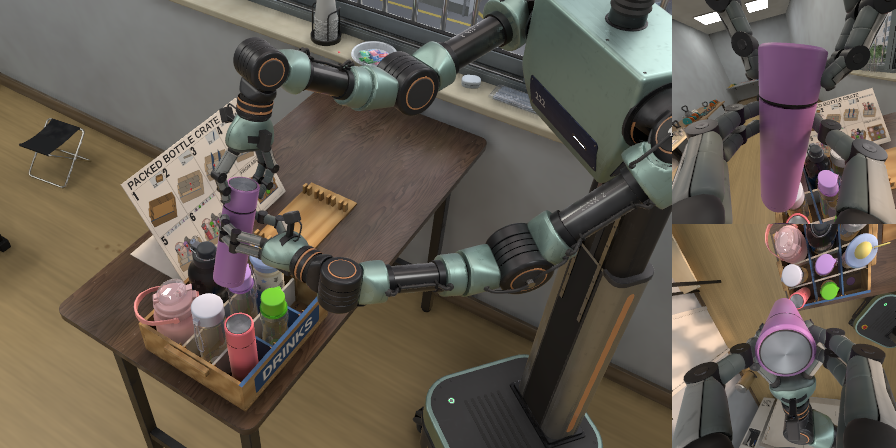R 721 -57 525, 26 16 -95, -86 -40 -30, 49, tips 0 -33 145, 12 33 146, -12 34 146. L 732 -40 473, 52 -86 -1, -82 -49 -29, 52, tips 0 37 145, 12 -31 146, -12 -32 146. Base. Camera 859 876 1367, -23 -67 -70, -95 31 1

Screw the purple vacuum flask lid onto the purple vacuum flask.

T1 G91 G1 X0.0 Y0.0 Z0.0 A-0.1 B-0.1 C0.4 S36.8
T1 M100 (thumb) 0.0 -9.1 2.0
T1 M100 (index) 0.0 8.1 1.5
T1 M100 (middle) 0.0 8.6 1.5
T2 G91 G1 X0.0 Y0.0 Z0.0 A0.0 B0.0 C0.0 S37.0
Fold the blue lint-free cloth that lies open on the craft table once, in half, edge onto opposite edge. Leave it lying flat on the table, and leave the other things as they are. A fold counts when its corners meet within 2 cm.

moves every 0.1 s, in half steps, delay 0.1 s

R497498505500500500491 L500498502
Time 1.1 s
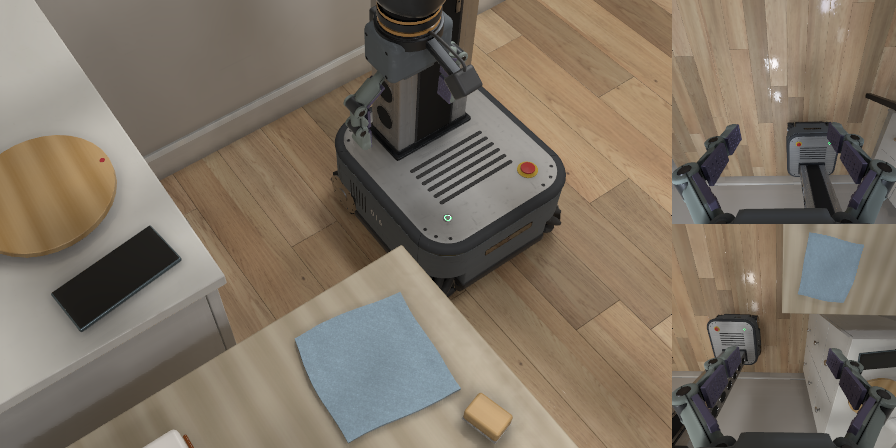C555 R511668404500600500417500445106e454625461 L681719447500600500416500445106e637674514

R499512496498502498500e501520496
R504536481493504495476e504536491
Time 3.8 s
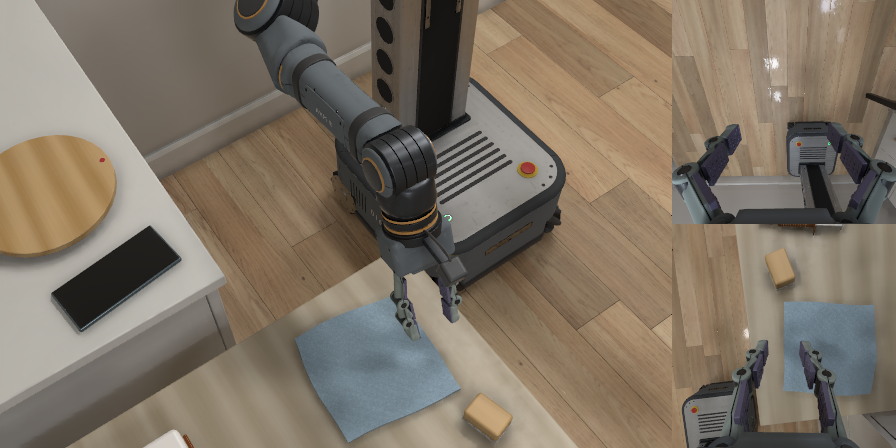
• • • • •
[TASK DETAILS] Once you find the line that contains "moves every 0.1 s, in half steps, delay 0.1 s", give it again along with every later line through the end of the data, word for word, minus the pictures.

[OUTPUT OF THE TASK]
moves every 0.1 s, in half steps, delay 0.1 s

R497498505500500500491 L500498502
Time 1.1 s
C555 R511668404500600500417500445106e454625461 L681719447500600500416500445106e637674514

R499512496498502498500e501520496
R504536481493504495476e504536491
Time 3.8 s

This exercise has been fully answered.